Reseña de Jurassic World: Fallen Kingdom
Cinco películas después del estreno de Jurassic Park (1993), el universo de los dinosaurios genéticamente recreados sigue expandiéndose, ahora bajo la mirada del director español J.A. Bayona. Jurassic World: Fallen Kingdom se presentó como una secuela con un enfoque más oscuro, casi gótico, con la promesa de revitalizar una saga que ha ido perdiendo parte del asombro inicial. Sin embargo, aunque el filme tiene algunos aciertos visuales y secuencias de acción intensas, sufre bajo el peso de una narrativa irregular, decisiones de guion cuestionables y personajes poco memorables.
La historia arranca con una premisa interesante: la isla Nublar, hogar de los dinosaurios resucitados, está al borde de la destrucción por la inminente erupción de un volcán. El gobierno debate si estos animales, que fueron creados por el hombre, merecen ser salvados o dejados a su suerte. Claire Dearing (Bryce Dallas Howard), ahora activista a favor de los derechos de los dinosaurios, lidera una misión de rescate con el apoyo financiero del filántropo Benjamin Lockwood (James Cromwell), antiguo socio de John Hammond. Ella recluta nuevamente a Owen Grady (Chris Pratt), el domador de velocirraptores, para rescatar a Blue, la criatura más inteligente de su especie.
Hasta ahí, la trama funciona como una clásica película de desastre. Pero apenas la acción se traslada de la isla a una mansión gótica en la segunda mitad del filme, Fallen Kingdom toma un rumbo completamente diferente, virando hacia el thriller de horror con tintes de ciencia ficción distópica. En lugar de desarrollar más profundamente el dilema moral sobre la creación y conservación de especies extintas, el guion recurre a una conspiración de mercado negro, clonación humana y la creación de un nuevo dinosaurio híbrido —el Indoraptor— diseñado como arma letal.
Visualmente, Bayona logra imprimir su estilo característico, que se aleja del espectáculo puramente digital para abrazar atmósferas más oscuras y sombrías. Algunas escenas, como el triste momento del braquiosaurio entre la niebla volcánica o la aparición del Indoraptor en los pasillos de la mansión, transmiten una sensación de terror emocional o suspenso, casi como si estuviéramos viendo una película gótica. Sin embargo, este cambio de tono también genera un problema de cohesión, ya que la primera parte es una aventura explosiva mientras la segunda parece una película diferente.

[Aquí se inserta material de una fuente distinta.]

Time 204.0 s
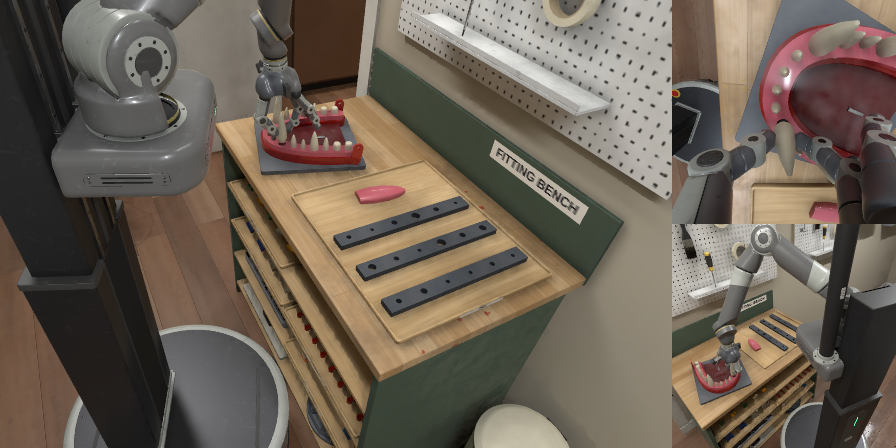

Chris Pratt y Bryce Dallas Howard repiten sus papeles, aunque esta vez con menos química entre ellos. Pratt mantiene su carisma, pero el guion le ofrece pocas oportunidades para brillar emocionalmente. Howard ha evolucionado desde la mujer ejecutiva indiferente de la primera película, pero su nuevo rol de activista carece de profundidad. Los nuevos personajes, como Franklin (Justice Smith) y Zia (Daniella Pineda), aportan algo de frescura, pero caen fácilmente en estereotipos. El villano interpretado por Rafe Spall resulta predecible y genérico, y su ambición por lucrarse con los dinosaurios carece de fuerza dramática.

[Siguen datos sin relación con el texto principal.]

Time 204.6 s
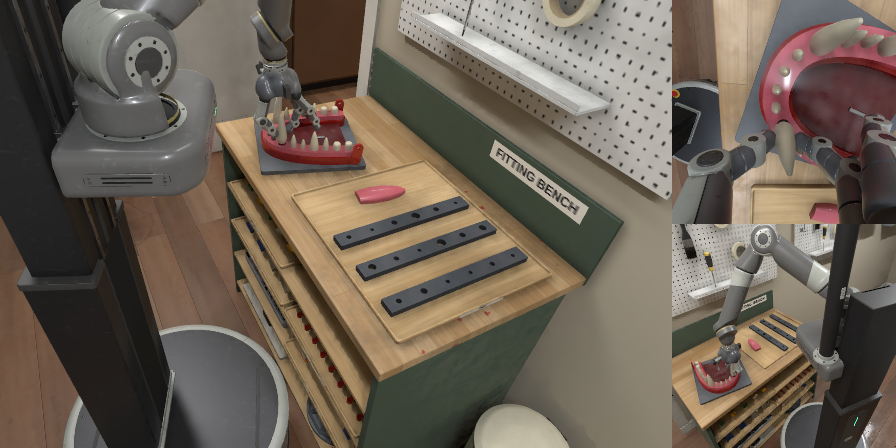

Uno de los puntos más controversiales de Fallen Kingdom es el personaje de Maisie Lockwood, la nieta del benefactor. Sin revelar demasiado, su historia introduce un elemento nuevo en la saga que, aunque potencialmente revolucionario, se siente forzado y poco desarrollado. La película termina con una escena que sugiere un cambio radical en la historia: los dinosaurios ahora viven entre los humanos, lo que prepara el terreno para una tercera entrega que promete, pero también representa un punto de no retorno.
Desde el punto de vista técnico, los efectos visuales son sólidos, aunque en algunos momentos demasiado dependientes del CGI. El diseño sonoro sigue siendo uno de los puntos fuertes de la franquicia, con rugidos reconocibles y sonidos de impacto que mantienen la tensión. Michael Giacchino retoma el tema musical con un enfoque más melancólico y heroico, que encaja con el tono más sombrío de la cinta.

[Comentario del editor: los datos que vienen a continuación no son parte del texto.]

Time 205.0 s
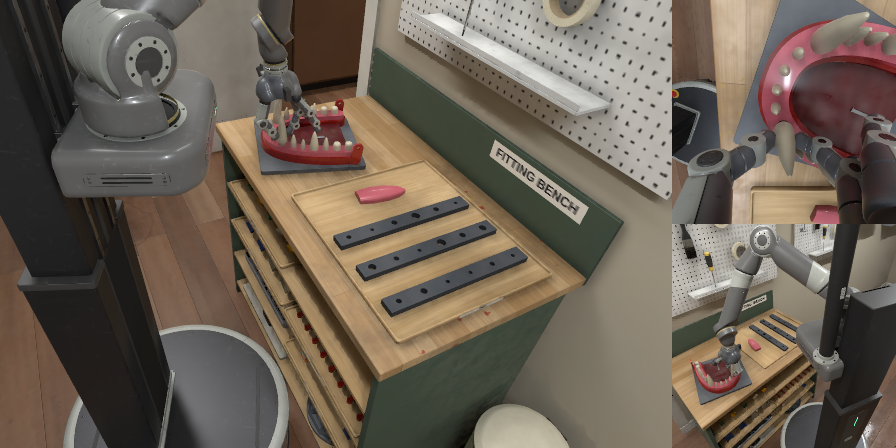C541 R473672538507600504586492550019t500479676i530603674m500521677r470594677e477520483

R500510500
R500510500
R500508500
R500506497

Bayona logra imprimirle cierta sensibilidad emocional al relato —algo que se notó en su trabajo anterior con Lo imposible y Un monstruo viene a verme— pero aquí está limitado por un guion que quiere contar demasiadas cosas a la vez. La película lanza ideas interesantes: ¿deben ser tratados como animales reales estos seres creados por la ciencia? ¿Cuál es el precio ético de la clonación? ¿Estamos cruzando líneas peligrosas sin entender las consecuencias? Pero esas preguntas apenas se tocan superficialmente, dejando al espectador con más promesas que respuestas.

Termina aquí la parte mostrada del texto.